An Exceptionally Good Death | Field Ethos (2024)

By Will Dabbs, MD

I’ve got some hard news for you—everybody dies.

I’ve chewed on that a bit myself. Lots of folks haven’t. The very idea leaves us justifiably discomfited.

The US Army taught me the fine art of flying in my early twenties. My stated life goal is to meet Jesus at the bottom of a smoking hole with the tail of an airplane between my shoulder blades sometime in my nineties. However, if I can’t go out doing something I love at a ripe old age at least I want it to mean something.

Succumbed to excitement soon after defusing some supervillain’s thermonuclear bomb concealed underneath a congested daycare might do. Smothered to death from unbridled affection after having rescued the Dallas Cowboys Cheerleaders from a raging volcano would also look fetching on a tombstone.

That’s all fine in the abstract, but it’s also fairly improbable. To my knowledge I’ve never even met a Dallas Cowboys cheerleader. However, in the breathtakingly powerful story of Sgt. Thomas Baker, we find a young man who went out in a literal blaze of glory. His tale is one of almost superhuman power.

Origin Story

Thomas Alexander Baker was born in Troy, New York, in 1916. He enlisted as a soldier in 1940 at the age of 24. After basic training he was assigned to the 27th Infantry Division. In the summer of 1944, Baker found himself in the sweltering heat of the Japanese-held South Pacific island of Saipan.

Saipan saw some of the most pitiless combat of the Pacific War. Seizing Saipan would give American B-29 Superfortresses the bases they needed to begin pulverizing the Japanese home islands. Saipan would be the turning point in the Pacific. Everybody knew this. As a result, the Japanese fought like rabid weasels for every inch of the godforsaken place.

Once in combat, Tom Baker unleashed his inner wild man. Baker crept out ahead of friendly forces with a 2.36-inch bazooka and center-punched a Japanese pillbox that had his company pinned down under fire. Soon thereafter, he was providing rear security when his unit passed a hidden Japanese element consisting of two officers and ten enlisted soldiers. Without hesitation Baker charged into their midst and killed every last one of them. Later that same day this maniac happened upon another half dozen Japanese troops and eliminated them all with his rifle.

Appreciating the gravitas of this fight, the Japanese devoted 31,629 troops to the island’s defense. When the smoke cleared only 1,810 still drew breath. The rest spent themselves in mindless Banzai charges and nighttime suicide assaults. For the attacking Americans, Saipan was a sortie through Hell.

A Good Day to Die

On 7 July 1944, Baker’s defensive perimeter was attacked on three sides by between 3,000 and 5,000 fanatical Japanese soldiers. In the opening stages of the assault, Baker found himself badly wounded. With US troops withdrawing in the face of the relentless pummeling, Baker voluntarily stayed behind to slow the enemy advance and buy his friends time to escape. The young grunt fought on until he ran out of ammunition, killing one Japanese soldier at a range of only five yards.
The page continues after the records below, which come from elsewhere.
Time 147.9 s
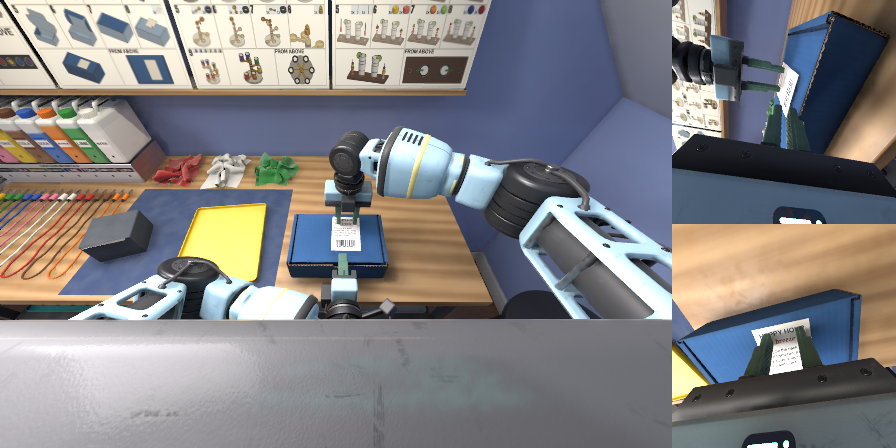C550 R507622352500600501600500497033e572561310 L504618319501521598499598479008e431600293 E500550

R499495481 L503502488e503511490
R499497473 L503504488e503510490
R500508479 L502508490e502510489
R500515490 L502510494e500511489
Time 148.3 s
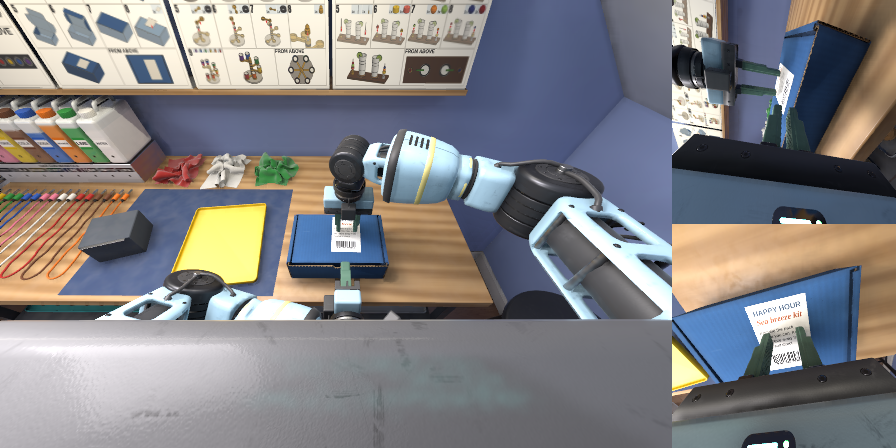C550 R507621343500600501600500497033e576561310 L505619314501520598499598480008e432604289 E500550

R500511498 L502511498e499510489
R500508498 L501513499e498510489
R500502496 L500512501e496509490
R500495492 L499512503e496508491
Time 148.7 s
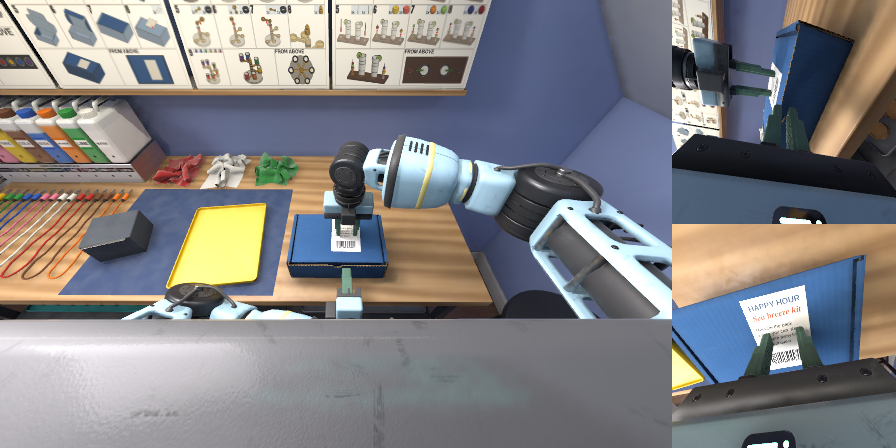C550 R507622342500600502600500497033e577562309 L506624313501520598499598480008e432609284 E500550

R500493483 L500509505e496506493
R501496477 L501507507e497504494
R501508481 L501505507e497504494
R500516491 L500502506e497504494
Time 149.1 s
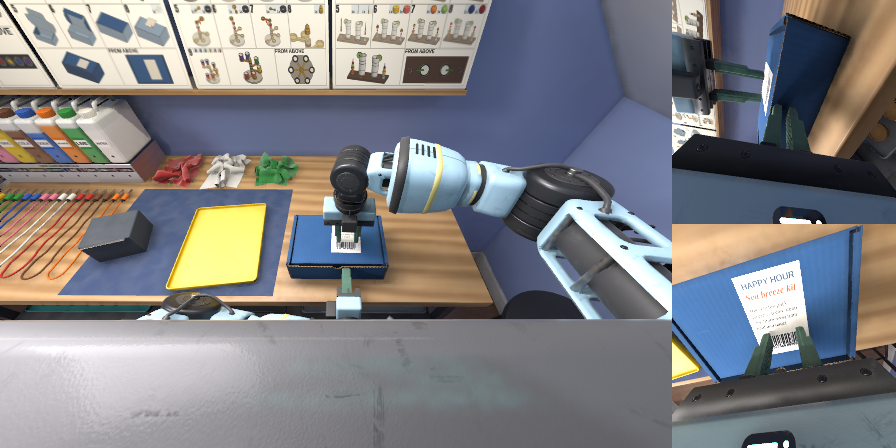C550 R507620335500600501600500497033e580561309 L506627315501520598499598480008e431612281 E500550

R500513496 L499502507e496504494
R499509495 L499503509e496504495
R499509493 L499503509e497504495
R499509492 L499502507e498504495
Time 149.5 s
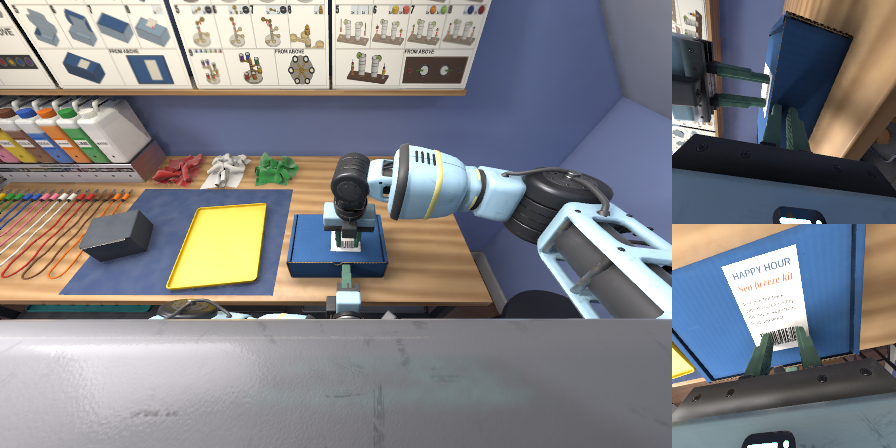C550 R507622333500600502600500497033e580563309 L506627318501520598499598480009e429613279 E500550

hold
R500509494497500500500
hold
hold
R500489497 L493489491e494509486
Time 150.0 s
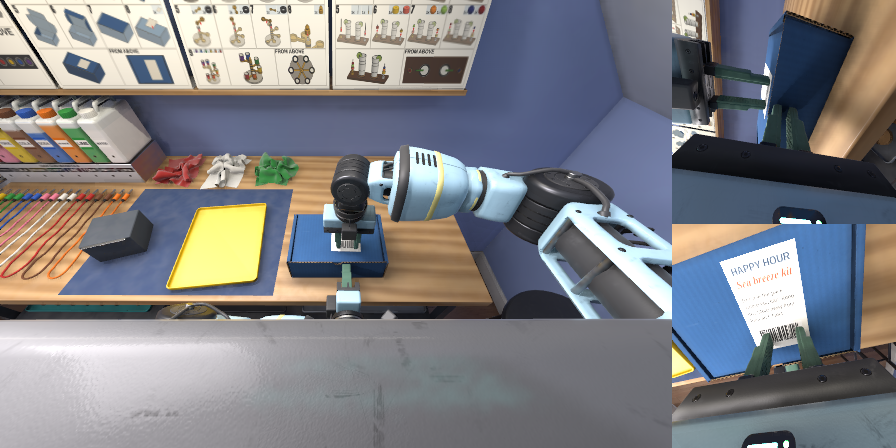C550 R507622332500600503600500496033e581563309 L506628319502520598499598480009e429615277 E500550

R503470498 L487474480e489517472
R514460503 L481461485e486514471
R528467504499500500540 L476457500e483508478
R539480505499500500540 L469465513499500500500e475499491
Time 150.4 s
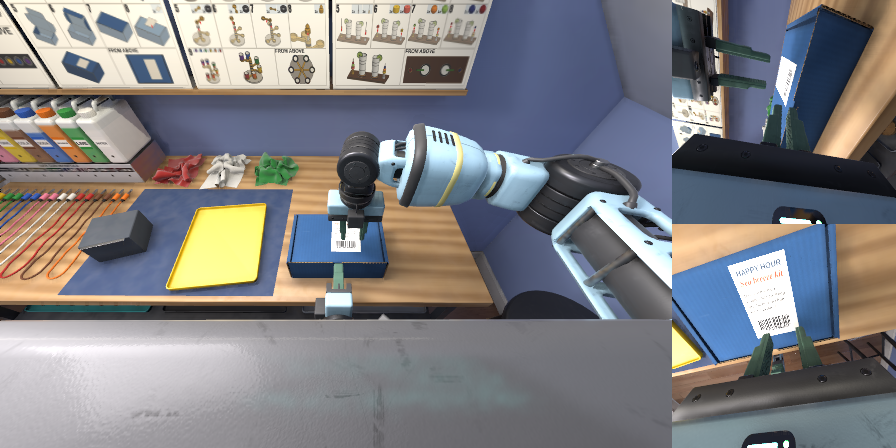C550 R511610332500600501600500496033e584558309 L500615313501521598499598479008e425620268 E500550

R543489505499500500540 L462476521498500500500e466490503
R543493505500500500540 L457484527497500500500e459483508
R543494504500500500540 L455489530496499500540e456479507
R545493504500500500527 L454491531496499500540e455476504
In the process, Baker’s rifle was shot to pieces and he was injured too badly to stand. A buddy carried him some fifty yards to the rear before also being shot. Unwilling to risk his comrades’ lives any further, Baker directed that he be propped against a tree and given an M1911 pistol loaded with eight rounds of ammunition. Despite being offered assistance, Baker directed his fellow soldiers to the rear, implacable and stalwart as the overwhelming Japanese attack flowed toward his position.
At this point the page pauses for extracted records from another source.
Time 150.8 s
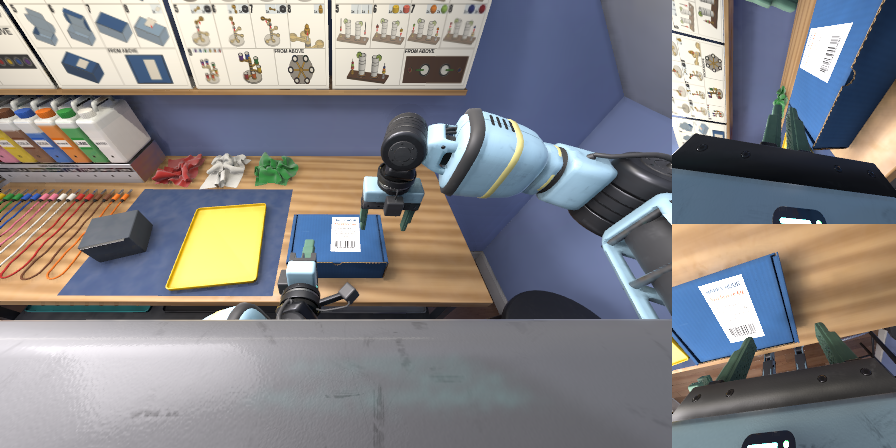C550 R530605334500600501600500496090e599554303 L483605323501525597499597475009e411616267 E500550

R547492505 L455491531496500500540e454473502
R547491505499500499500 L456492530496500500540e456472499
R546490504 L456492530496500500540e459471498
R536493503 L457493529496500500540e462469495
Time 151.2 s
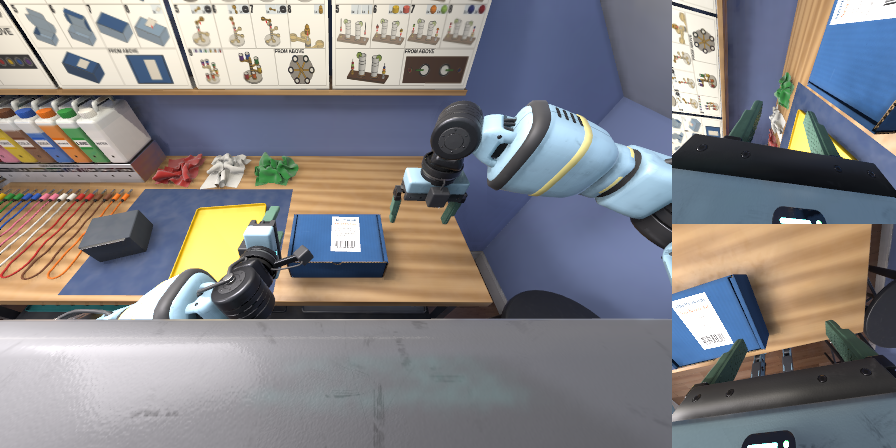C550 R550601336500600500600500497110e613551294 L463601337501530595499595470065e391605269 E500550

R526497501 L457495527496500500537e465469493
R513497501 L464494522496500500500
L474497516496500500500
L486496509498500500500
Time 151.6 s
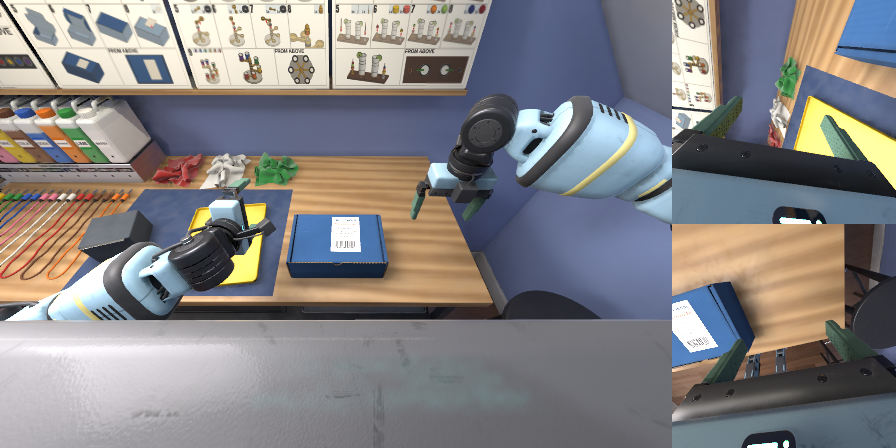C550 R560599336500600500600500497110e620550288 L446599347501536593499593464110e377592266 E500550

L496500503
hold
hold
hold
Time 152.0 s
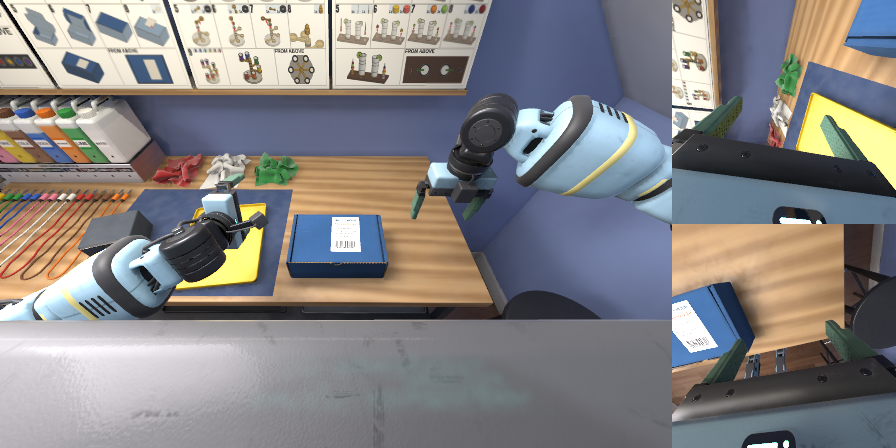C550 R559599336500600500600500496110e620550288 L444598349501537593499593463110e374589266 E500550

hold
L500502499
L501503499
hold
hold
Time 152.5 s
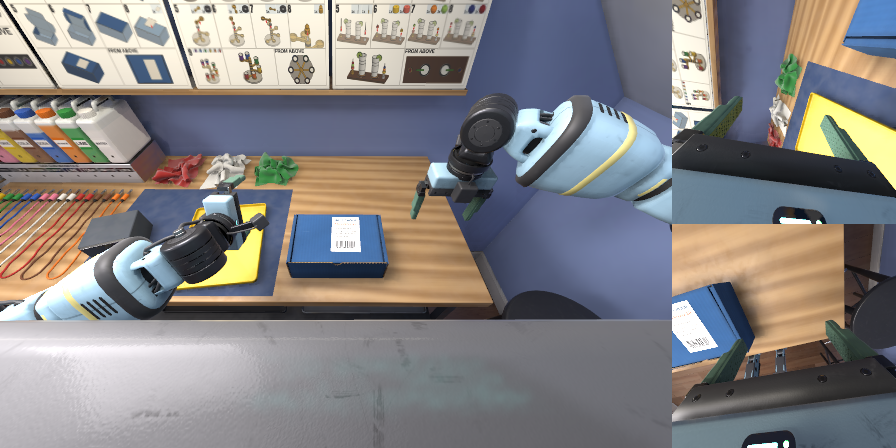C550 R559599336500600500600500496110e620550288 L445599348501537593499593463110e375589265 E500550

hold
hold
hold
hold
Eventually, American forces regrouped and counterattacked, retaking the terrain lost in the maniacal Japanese charge. When troopers of the 27th ID regained the clearing where Tom Baker made his last stand, they found the young soldier slumped over against his tree. The pistol was still in his cold dead hand, the slide locked back over an empty magazine. Scattered around his battered corpse were the bodies of eight dead Japanese soldiers, each killed with a single round of .45 ACP.

Ruminations

In war young people die unnaturally. That simple fact is what makes the enterprise so timelessly obscene. War is, in fact, the most lewd and offensive of mankind’s many manifest foolish pursuits. However, war is also the catalyst that most reliably precipitates human greatness.

Sixteen million Americans served during World War II. Of those many millions in uniform, only 473 earned the Medal of Honor. More than half of those perished in the process. Despite the sordid circ*mstances and tragic reality of young life so horribly wasted, the brass-balled Sgt. Thomas Baker died an exceptionally good death.

Editor’s note: The lead image shows troops near the front lines in Saipan. Their identities were not immediately available.